La segunda parte añade a la consideración de lo mejor la consideración de la necesidad. Un pasaje sito al final de la primera subdivisión recuerda la pertinencia ética de esta repartición de las causas: «Éste es sin duda el motivo por el que hay que distinguir dos especies de causas: la necesaria y la divina. Y la especie divina hay que buscarla (zeteîn) en todas las cosas si se desea lograr una vida feliz, en la medida en que la admite nuestra naturaleza; por lo que se refiere a la especie necesaria, [hay que buscarla] respecto de las causas divinas, considerando que, sin causas necesarias, no es posible ni aprehender (katanoeîn) las causas divinas mismas, que constituyen los únicos objetos de nuestras preocupaciones, ni comprenderlas (labeîn) después, o participar de ellas de alguna forma»26. ¿Cómo hay que entender esta «búsqueda» de la causa divina? ¿Se trata de un estudio cuyo método indicaría Timeo? ¿O de un logro más práctico? El tema se recupera hacia el final de la segunda parte, junto con el recordatorio, además, de la causa del trastorno de los círculos del alma, cuya presencia había sido simplemente evocada en el primer pasaje sin explicar el porqué: «Los movimientos emparentados con lo que hay de divino en nosotros son los pensamientos y las revoluciones del universo. Éstos son, sin duda, los movimientos en concordancia con los cuales cada uno, mediante el estudio profundo de las armonías y de las revoluciones del universo, debe, rectificando las revoluciones que han quedado desarregladas en nuestra cabeza durante nuestro nacimiento, reproducir aquel que contempla esas revoluciones similares a lo contemplado volviendo a su estado natural anterior y, tras haber operado esta asimilación, alcanzar el fin de la vida mejor, propuesta a los hombres por los dioses para el presente y para el porvenir»27.

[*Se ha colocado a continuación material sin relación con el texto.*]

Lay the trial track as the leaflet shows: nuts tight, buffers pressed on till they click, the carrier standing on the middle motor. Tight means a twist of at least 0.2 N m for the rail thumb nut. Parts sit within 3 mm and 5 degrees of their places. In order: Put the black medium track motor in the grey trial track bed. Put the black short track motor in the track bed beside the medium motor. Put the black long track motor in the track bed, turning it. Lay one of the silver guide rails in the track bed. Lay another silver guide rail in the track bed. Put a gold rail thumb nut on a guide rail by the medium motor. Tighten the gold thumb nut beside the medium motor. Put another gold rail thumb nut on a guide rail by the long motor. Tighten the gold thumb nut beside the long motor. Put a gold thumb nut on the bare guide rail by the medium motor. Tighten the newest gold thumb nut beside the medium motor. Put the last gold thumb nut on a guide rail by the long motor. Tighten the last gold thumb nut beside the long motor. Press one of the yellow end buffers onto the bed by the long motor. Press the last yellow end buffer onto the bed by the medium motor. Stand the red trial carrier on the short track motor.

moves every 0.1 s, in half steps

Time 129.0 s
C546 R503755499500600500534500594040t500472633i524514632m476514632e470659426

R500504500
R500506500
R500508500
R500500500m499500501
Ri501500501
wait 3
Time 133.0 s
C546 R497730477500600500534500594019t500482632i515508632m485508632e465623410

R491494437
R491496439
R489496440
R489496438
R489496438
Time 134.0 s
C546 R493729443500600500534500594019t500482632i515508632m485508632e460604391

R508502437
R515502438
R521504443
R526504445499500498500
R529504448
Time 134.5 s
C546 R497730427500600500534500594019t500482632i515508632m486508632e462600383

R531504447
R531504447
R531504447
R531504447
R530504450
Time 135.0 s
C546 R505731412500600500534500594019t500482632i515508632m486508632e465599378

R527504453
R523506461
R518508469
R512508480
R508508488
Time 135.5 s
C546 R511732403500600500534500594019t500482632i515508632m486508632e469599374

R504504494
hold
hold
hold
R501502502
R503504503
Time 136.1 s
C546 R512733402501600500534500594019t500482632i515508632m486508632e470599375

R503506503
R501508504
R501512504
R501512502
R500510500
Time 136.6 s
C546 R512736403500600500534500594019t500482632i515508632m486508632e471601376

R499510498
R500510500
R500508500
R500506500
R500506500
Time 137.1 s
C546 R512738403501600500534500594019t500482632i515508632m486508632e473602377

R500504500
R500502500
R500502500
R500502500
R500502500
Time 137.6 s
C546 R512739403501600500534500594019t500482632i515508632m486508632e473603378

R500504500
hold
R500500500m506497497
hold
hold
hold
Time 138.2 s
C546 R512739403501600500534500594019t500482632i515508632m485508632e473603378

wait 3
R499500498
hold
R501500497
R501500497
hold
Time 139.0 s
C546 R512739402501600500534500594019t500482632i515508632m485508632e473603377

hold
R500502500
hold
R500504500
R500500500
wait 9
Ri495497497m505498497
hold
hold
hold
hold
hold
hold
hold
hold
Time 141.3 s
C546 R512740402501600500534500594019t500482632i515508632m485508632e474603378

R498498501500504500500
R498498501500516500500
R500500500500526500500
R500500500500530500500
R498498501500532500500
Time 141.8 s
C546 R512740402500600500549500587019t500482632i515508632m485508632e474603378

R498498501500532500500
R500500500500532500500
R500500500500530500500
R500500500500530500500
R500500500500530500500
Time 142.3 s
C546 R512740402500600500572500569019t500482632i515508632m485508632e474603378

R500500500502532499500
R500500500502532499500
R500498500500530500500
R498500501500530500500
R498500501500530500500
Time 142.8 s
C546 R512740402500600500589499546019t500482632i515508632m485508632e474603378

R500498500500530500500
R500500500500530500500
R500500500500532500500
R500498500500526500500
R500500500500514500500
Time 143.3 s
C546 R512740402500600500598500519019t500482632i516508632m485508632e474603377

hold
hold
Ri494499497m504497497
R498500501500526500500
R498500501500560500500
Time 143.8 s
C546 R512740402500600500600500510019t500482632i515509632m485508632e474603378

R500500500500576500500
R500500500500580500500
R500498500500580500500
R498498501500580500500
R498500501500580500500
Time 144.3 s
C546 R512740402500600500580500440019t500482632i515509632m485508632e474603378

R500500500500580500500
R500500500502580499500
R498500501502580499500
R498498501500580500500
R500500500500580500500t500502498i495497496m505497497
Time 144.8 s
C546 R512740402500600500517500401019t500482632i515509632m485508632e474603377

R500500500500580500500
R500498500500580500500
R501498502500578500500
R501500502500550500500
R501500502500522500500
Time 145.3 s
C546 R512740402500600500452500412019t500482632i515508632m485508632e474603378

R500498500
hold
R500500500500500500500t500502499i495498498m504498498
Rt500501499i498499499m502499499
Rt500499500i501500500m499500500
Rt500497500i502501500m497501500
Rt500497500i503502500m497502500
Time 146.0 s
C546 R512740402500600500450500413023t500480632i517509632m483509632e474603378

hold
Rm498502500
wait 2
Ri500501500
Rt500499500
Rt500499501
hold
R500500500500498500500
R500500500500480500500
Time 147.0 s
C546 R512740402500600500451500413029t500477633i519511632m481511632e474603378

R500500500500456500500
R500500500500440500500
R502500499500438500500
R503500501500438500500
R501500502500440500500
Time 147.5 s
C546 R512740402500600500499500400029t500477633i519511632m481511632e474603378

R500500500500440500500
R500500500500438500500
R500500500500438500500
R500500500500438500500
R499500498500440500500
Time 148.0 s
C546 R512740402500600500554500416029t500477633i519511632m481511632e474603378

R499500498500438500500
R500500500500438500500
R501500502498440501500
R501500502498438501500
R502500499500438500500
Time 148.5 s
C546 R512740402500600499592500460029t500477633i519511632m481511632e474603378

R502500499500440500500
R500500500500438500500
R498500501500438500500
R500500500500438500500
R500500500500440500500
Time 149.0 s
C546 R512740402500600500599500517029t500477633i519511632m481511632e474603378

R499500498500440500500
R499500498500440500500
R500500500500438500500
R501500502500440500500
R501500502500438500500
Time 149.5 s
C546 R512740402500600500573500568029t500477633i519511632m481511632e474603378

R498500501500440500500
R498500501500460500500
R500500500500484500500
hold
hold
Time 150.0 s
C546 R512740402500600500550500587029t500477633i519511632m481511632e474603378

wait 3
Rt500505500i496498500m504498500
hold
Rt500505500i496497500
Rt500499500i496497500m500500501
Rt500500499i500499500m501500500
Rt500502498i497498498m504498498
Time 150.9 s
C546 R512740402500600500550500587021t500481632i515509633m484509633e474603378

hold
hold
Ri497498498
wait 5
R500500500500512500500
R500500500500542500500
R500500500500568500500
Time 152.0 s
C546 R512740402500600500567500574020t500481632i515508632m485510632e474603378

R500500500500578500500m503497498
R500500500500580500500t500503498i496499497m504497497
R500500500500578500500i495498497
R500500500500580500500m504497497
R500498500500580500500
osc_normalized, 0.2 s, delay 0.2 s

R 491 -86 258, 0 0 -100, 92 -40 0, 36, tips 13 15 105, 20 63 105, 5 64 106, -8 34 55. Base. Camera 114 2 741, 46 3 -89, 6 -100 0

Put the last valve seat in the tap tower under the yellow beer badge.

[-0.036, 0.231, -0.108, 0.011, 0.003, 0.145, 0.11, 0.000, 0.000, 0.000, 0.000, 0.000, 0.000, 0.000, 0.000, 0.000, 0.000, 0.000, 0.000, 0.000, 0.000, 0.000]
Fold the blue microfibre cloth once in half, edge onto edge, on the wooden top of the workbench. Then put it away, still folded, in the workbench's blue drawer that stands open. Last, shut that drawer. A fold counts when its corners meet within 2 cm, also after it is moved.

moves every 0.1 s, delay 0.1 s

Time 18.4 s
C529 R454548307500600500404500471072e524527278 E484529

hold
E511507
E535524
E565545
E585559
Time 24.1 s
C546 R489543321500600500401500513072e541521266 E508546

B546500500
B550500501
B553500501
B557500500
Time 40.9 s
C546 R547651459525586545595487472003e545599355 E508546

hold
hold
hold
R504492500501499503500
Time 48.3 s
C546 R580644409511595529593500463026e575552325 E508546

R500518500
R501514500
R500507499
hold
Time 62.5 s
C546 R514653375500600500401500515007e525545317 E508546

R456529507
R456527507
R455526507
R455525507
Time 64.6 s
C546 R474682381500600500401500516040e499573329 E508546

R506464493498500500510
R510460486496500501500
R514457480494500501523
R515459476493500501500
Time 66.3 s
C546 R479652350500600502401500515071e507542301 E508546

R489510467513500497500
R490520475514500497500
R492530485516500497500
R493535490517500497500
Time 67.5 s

La unión entre lo cosmológico y lo antropológico queda, de esta suerte, restablecida. Pero también queda en lo sucesivo invertida: al contrario de lo que ocurre en las visiones del mundo arcaicas, no es el hombre el que asegura el orden del mundo, sino que es la imitación del orden preexistente de las realidades no humanas, físicas, lo que va a ayudar al hombre a alcanzar la plenitud de su humanidad. La sabiduría será, tal como veremos, una imitación del mundo.

Es preciso, además, considerar que el tema de la imitación de la regularidad de los cuerpos celestes tiene un contrapunto irónico en la idea en virtud de la cual la gimnasia también debe, por su parte, regularse sobre un movimiento cósmico. Pero, mientras que el pasaje citado más arriba parecía desaconsejar una imitación de la causa errante en provecho de la causa «divina», ahora se trata del movimiento irregular, browniano, de las cualidades primeras en el receptáculo. Será necesario reproducirlo asegurando que el cuerpo tenga el máximo movimiento posible, ya sea mediante el ejercicio gimnástico, ya, al menos, [...] balanceando la cuna de los niños de pecho: «Si se quiere imitar esa realidad que hemos denominado ‘la crianza y la nodriza del universo’, cuídese muy mucho de no dejar nunca el cuerpo en reposo; muy al contrario, se le mantendrá en movimiento y, agitándolo en toda su extensión, se le defenderá permanentemente contra las alteraciones naturales internas y externas. Y, al agitar mesuradamente los afectos y las partes del cuerpo que se mueven de manera desordenada, se pondrán en orden unas respecto de las otras, según la configuración que les es connatural, conforme a lo que hemos dicho más arriba sobre el universo»28.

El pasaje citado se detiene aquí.